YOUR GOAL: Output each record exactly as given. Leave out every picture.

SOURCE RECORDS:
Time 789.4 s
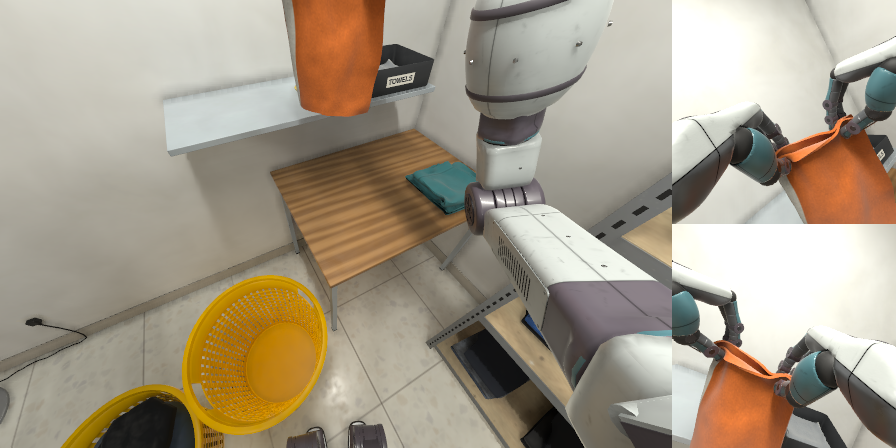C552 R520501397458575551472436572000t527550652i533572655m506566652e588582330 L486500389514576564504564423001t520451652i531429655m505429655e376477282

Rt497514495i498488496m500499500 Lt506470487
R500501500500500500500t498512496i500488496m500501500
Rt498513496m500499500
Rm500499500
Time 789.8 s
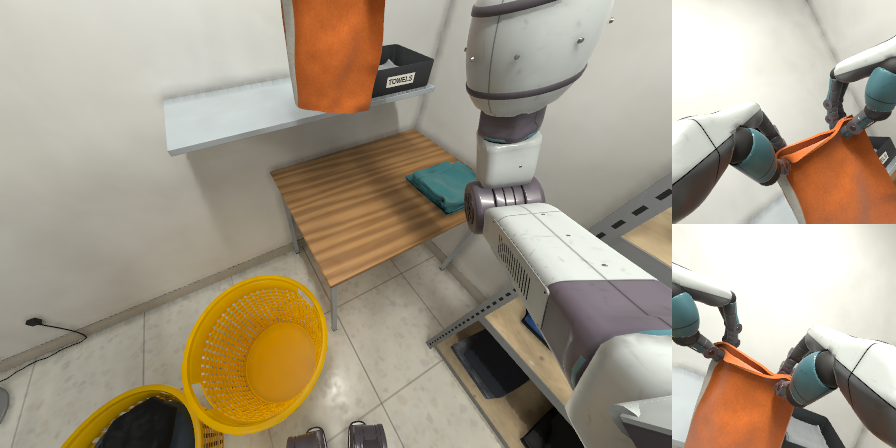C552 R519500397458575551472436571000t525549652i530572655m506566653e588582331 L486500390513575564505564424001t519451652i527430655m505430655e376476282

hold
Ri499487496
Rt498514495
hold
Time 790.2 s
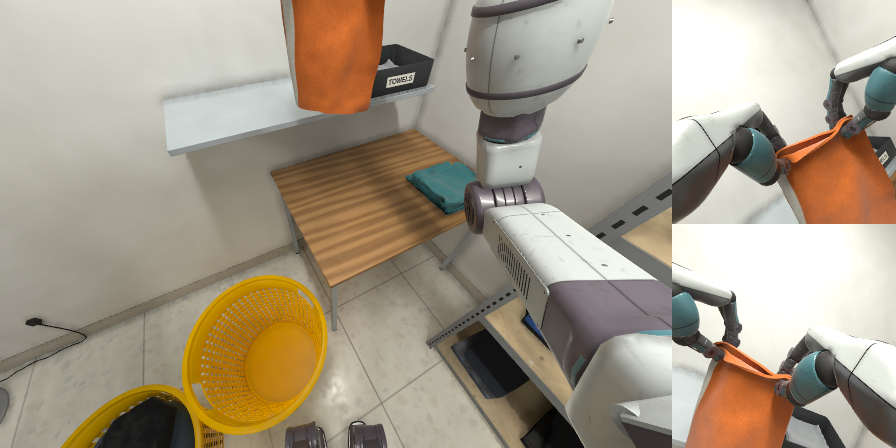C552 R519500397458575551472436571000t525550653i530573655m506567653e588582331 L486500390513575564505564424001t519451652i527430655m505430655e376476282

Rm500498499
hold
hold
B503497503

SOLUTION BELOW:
Time 789.4 s
C552 R520501397458575551472436572000t527550652i533572655m506566652e588582330 L486500389514576564504564423001t520451652i531429655m505429655e376477282

Rt497514495i498488496m500499500 Lt506470487
R500501500500500500500t498512496i500488496m500501500
Rt498513496m500499500
Rm500499500
Time 789.8 s
C552 R519500397458575551472436571000t525549652i530572655m506566653e588582331 L486500390513575564505564424001t519451652i527430655m505430655e376476282

hold
Ri499487496
Rt498514495
hold
Time 790.2 s
C552 R519500397458575551472436571000t525550653i530573655m506567653e588582331 L486500390513575564505564424001t519451652i527430655m505430655e376476282

Rm500498499
hold
hold
B503497503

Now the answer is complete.